From e3f633dcb36889fa85ea06cca339072df3c44ae0 Mon Sep 17 00:00:00 2001
From: Keith Packard <[email protected]>
Date: Thu, 23 Oct 2008 11:53:45 -0700
Subject: [PATCH] Add kmap_atomic_prot_pfn
kmap_atomic_prot_pfn is a mixture of kmap_atomic_prot and kmap_atomic_pfn,
accepting both a pfn instead of a page and an explicit protection value.
Signed-off-by: Keith Packard <[email protected]>
---
arch/x86/mm/highmem_32.c | 19 +++++++++++++++++++
include/asm-x86/highmem.h | 1 +
include/linux/highmem.h | 1 +
3 files changed, 21 insertions(+), 0 deletions(-)
diff --git a/arch/x86/mm/highmem_32.c b/arch/x86/mm/highmem_32.c
index bcc079c..91ae5e8 100644
--- a/arch/x86/mm/highmem_32.c
+++ b/arch/x86/mm/highmem_32.c
@@ -139,6 +139,25 @@ void *kmap_atomic_pfn(unsigned long pfn, enum km_type type)
}
EXPORT_SYMBOL_GPL(kmap_atomic_pfn); /* temporarily in use by i915 GEM until vmap */
+/* This is the same as kmap_atomic_prot() but can map memory that doesn't
+ * have a struct page associated with it.
+ */
+void *kmap_atomic_prot_pfn(unsigned long pfn, enum km_type type, pgprot_t prot)
+{
+ enum fixed_addresses idx;
+ unsigned long vaddr;
+
+ pagefault_disable();
+
+ idx = type + KM_TYPE_NR*smp_processor_id();
+ vaddr = __fix_to_virt(FIX_KMAP_BEGIN + idx);
+ set_pte(kmap_pte-idx, pfn_pte(pfn, prot));
+ arch_flush_lazy_mmu_mode();
+
+ return (void*) vaddr;
+}
+EXPORT_SYMBOL_GPL(kmap_atomic_prot_pfn); /* temporarily in use by i915 GEM until vmap */
+
struct page *kmap_atomic_to_page(void *ptr)
{
unsigned long idx, vaddr = (unsigned long)ptr;
diff --git a/include/asm-x86/highmem.h b/include/asm-x86/highmem.h
index bc3f6a2..a1f8f8c 100644
--- a/include/asm-x86/highmem.h
+++ b/include/asm-x86/highmem.h
@@ -66,6 +66,7 @@ void *kmap_atomic_prot(struct page *page, enum km_type type, pgprot_t prot);
void *kmap_atomic(struct page *page, enum km_type type);
void kunmap_atomic(void *kvaddr, enum km_type type);
void *kmap_atomic_pfn(unsigned long pfn, enum km_type type);
+void *kmap_atomic_prot_pfn(unsigned long pfn, enum km_type type, pgprot_t prot);
struct page *kmap_atomic_to_page(void *ptr);
#ifndef CONFIG_PARAVIRT
diff --git a/include/linux/highmem.h b/include/linux/highmem.h
index 7dcbc82..7fbee2c 100644
--- a/include/linux/highmem.h
+++ b/include/linux/highmem.h
@@ -55,6 +55,7 @@ static inline void *kmap_atomic(struct page *page, enum km_type idx)

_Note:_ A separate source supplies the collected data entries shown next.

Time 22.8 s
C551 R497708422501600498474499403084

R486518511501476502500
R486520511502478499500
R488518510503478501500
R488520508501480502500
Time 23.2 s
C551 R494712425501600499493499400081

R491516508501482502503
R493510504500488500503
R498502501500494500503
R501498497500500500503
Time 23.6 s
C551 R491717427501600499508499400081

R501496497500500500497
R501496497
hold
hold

#define kunmap_atomic(addr, idx) do { pagefault_enable(); } while (0)
#define kmap_atomic_pfn(pfn, idx) kmap_atomic(pfn_to_page(pfn), (idx))

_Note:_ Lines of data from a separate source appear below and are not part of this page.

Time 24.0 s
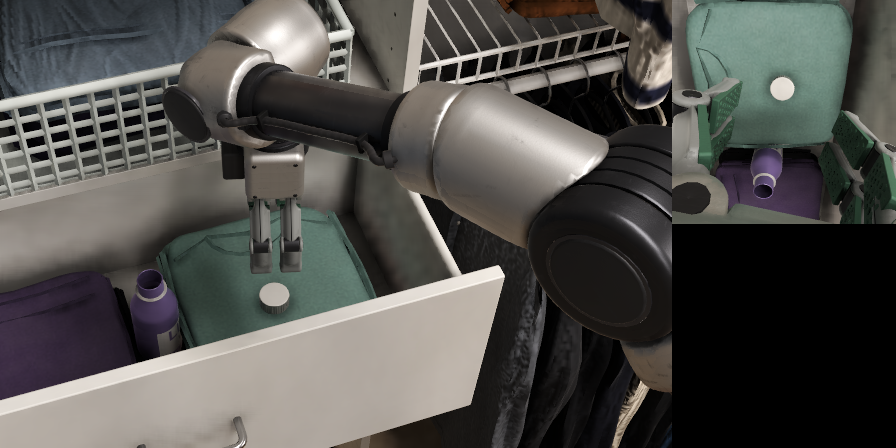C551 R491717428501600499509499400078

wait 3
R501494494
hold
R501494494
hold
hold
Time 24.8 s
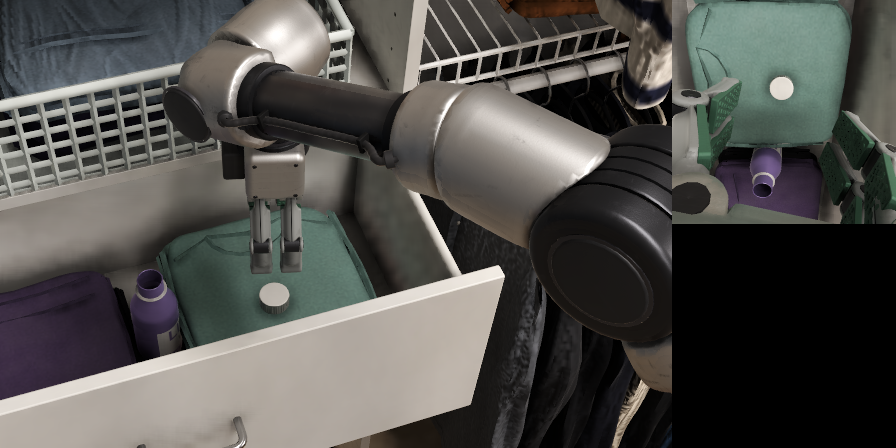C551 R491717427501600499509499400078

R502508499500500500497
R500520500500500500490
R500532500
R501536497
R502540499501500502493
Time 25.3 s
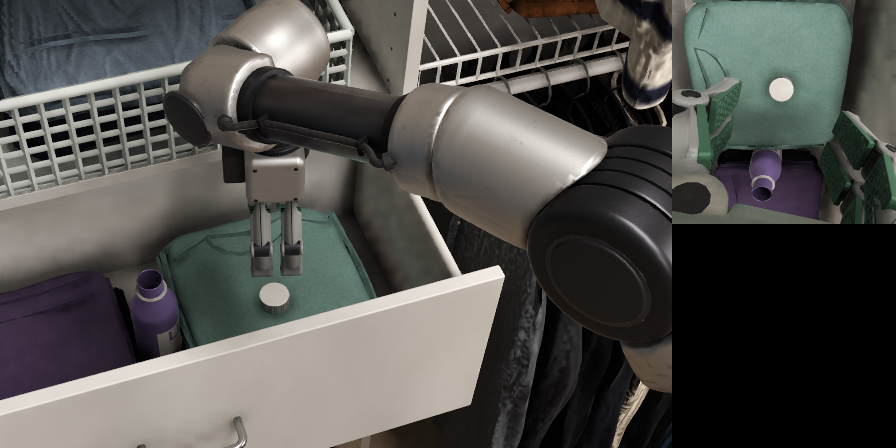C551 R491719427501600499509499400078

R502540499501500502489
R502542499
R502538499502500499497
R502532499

+#define kmap_atomic_prot_pfn(pfn, idx, prot) kmap_atomic_prot(pfn_to_page(pfn), (idx), (prot))
#define kmap_atomic_to_page(ptr) virt_to_page(ptr)

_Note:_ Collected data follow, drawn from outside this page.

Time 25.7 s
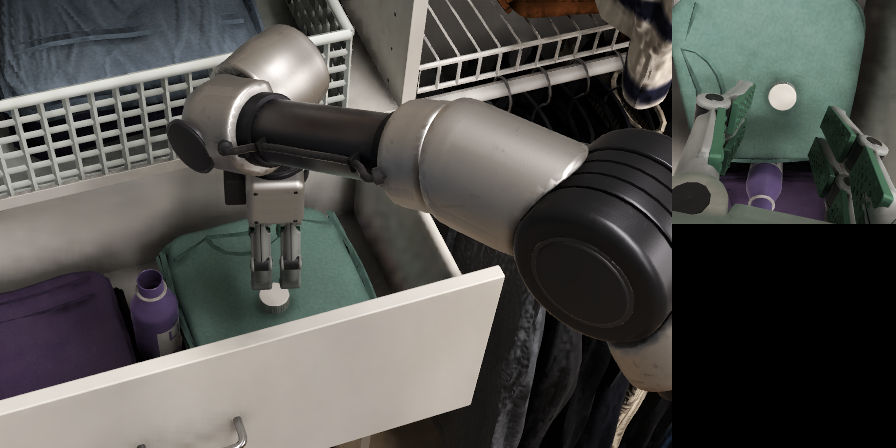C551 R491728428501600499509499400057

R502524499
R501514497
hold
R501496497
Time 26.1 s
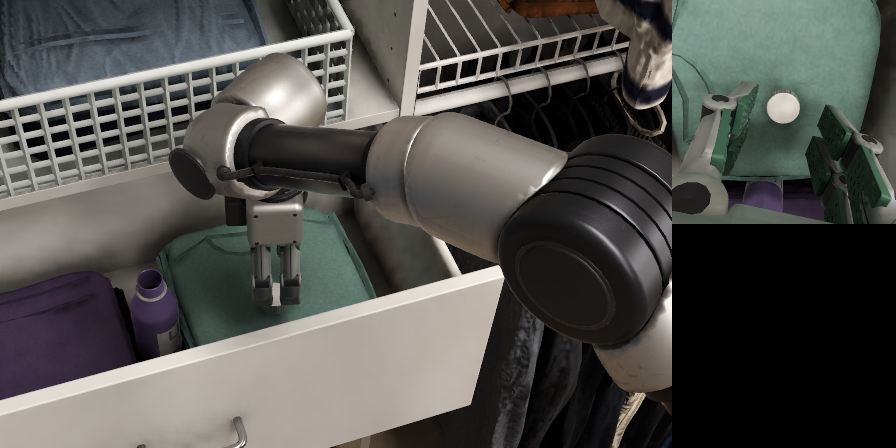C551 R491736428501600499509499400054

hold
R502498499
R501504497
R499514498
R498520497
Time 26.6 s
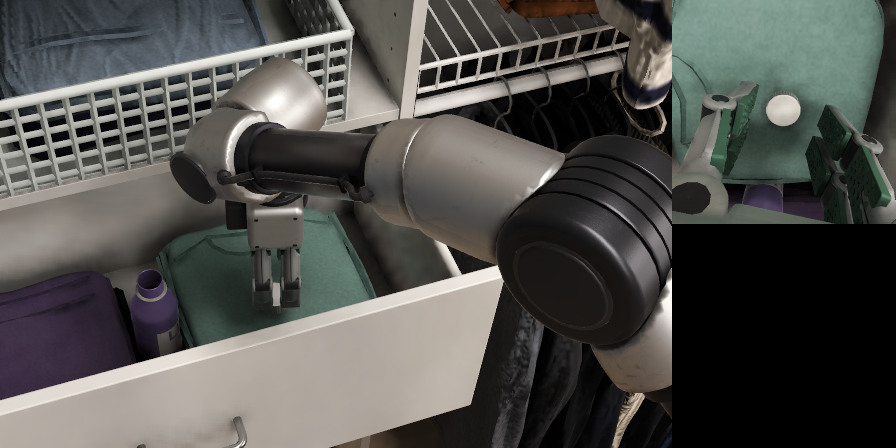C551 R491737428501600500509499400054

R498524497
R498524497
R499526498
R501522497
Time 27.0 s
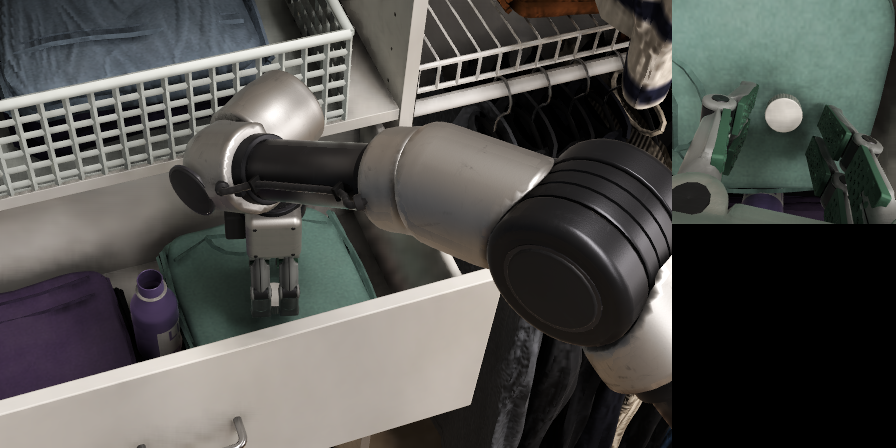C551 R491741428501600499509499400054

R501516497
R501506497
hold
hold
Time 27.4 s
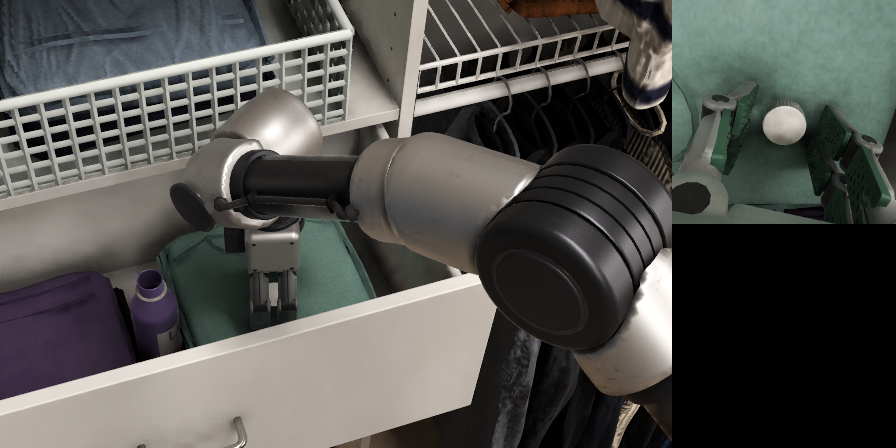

#define kmap_flush_unused() do {} while(0)
--
1.5.6.5
--
[email protected]
On Thu, 23 Oct 2008 13:22:12 -0700
Keith Packard <[email protected]> wrote:
> We just ran some numbers on a box with PAT enabled and broken MTRRs.
> Finally we have a test platform for the difference between kmap_atomic
> and kmap_atomic_prot. Using regular kmap_atomic on this platform, we get
> UC access to the graphics device; sending data from the CPU is a bit
> slow. Adding kmap_atomic_prot_pfn and specifying WC access raises that
> by a fairly significant factor, taking our CPU utilization for
> copy_from_user from 40% to 2%.
>
> Here's a patch which adds kmap_atomic_prot_pfn to the kernel for this
> usage. When we add native io-mapping support instead of sitting on top
> of kmap, we can remove this function.
>
> I've reworked the io_mapping patches to use this function as well, along
> with cleaning up the i915 code along the lines of Linus' current
> version. I'll post those if this patch looks acceptable.
>
> From e3f633dcb36889fa85ea06cca339072df3c44ae0 Mon Sep 17 00:00:00 2001
> From: Keith Packard <[email protected]>
> Date: Thu, 23 Oct 2008 11:53:45 -0700
> Subject: [PATCH] Add kmap_atomic_prot_pfn
>
> kmap_atomic_prot_pfn is a mixture of kmap_atomic_prot and kmap_atomic_pfn,
> accepting both a pfn instead of a page and an explicit protection value.
>
> Signed-off-by: Keith Packard <[email protected]>
> ---
> arch/x86/mm/highmem_32.c | 19 +++++++++++++++++++
> include/asm-x86/highmem.h | 1 +
> include/linux/highmem.h | 1 +
> 3 files changed, 21 insertions(+), 0 deletions(-)
>
> diff --git a/arch/x86/mm/highmem_32.c b/arch/x86/mm/highmem_32.c
> index bcc079c..91ae5e8 100644
> --- a/arch/x86/mm/highmem_32.c
> +++ b/arch/x86/mm/highmem_32.c
> @@ -139,6 +139,25 @@ void *kmap_atomic_pfn(unsigned long pfn, enum km_type type)
> }
> EXPORT_SYMBOL_GPL(kmap_atomic_pfn); /* temporarily in use by i915 GEM until vmap */
>
> +/* This is the same as kmap_atomic_prot() but can map memory that doesn't
> + * have a struct page associated with it.
> + */
> +void *kmap_atomic_prot_pfn(unsigned long pfn, enum km_type type, pgprot_t prot)
> +{
> + enum fixed_addresses idx;
> + unsigned long vaddr;
> +
> + pagefault_disable();
> +
> + idx = type + KM_TYPE_NR*smp_processor_id();
> + vaddr = __fix_to_virt(FIX_KMAP_BEGIN + idx);
> + set_pte(kmap_pte-idx, pfn_pte(pfn, prot));
> + arch_flush_lazy_mmu_mode();
> +
> + return (void*) vaddr;
> +}
> +EXPORT_SYMBOL_GPL(kmap_atomic_prot_pfn); /* temporarily in use by i915 GEM until vmap */
I guess one could reimplemenet kmap_atomic_pfn() to call this. Sometime.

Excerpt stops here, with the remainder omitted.